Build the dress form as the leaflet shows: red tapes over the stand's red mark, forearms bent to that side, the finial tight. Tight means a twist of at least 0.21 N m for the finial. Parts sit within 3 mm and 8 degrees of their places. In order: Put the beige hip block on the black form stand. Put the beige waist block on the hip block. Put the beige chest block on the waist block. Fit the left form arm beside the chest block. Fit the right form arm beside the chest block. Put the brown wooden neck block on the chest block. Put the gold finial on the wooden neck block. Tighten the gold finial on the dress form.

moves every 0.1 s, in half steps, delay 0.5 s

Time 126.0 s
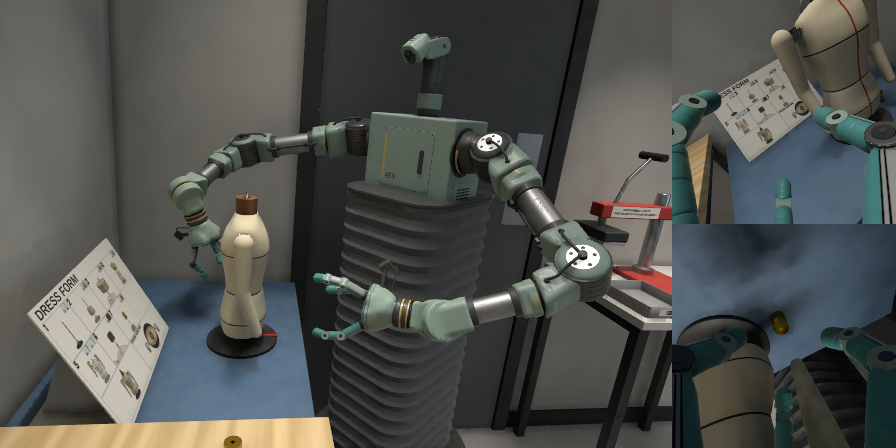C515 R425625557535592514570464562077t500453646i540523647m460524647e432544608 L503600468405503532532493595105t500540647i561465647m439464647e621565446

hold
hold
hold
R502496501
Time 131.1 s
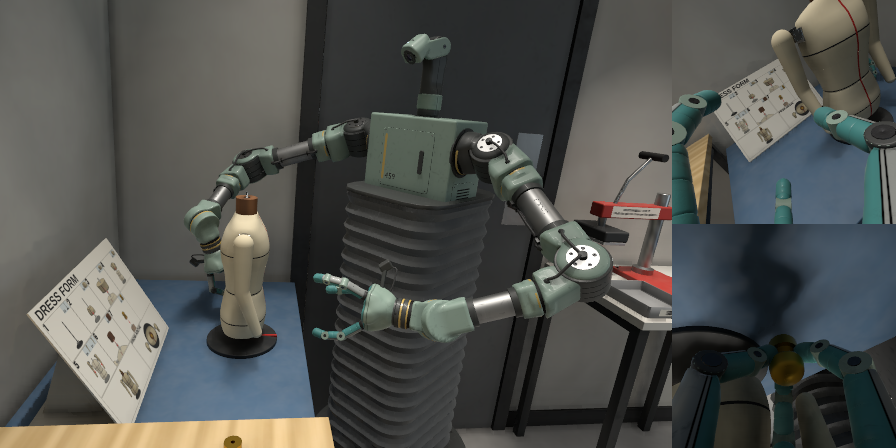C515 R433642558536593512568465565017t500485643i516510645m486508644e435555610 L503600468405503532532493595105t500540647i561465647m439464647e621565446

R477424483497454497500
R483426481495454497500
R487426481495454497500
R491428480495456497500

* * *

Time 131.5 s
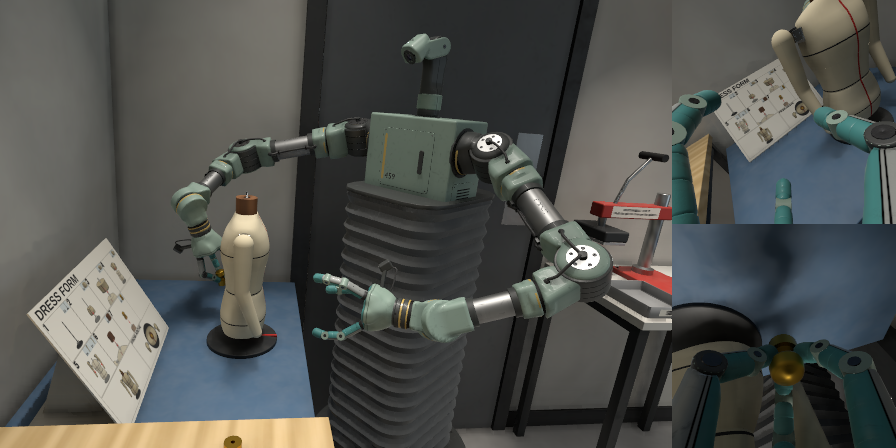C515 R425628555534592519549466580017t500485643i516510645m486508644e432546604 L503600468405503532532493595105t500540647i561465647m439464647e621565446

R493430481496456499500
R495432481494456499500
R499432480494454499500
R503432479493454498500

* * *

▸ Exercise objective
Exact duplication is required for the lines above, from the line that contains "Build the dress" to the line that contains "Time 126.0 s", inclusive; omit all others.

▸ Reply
Build the dress form as the leaflet shows: red tapes over the stand's red mark, forearms bent to that side, the finial tight. Tight means a twist of at least 0.21 N m for the finial. Parts sit within 3 mm and 8 degrees of their places. In order: Put the beige hip block on the black form stand. Put the beige waist block on the hip block. Put the beige chest block on the waist block. Fit the left form arm beside the chest block. Fit the right form arm beside the chest block. Put the brown wooden neck block on the chest block. Put the gold finial on the wooden neck block. Tighten the gold finial on the dress form.

moves every 0.1 s, in half steps, delay 0.5 s

Time 126.0 s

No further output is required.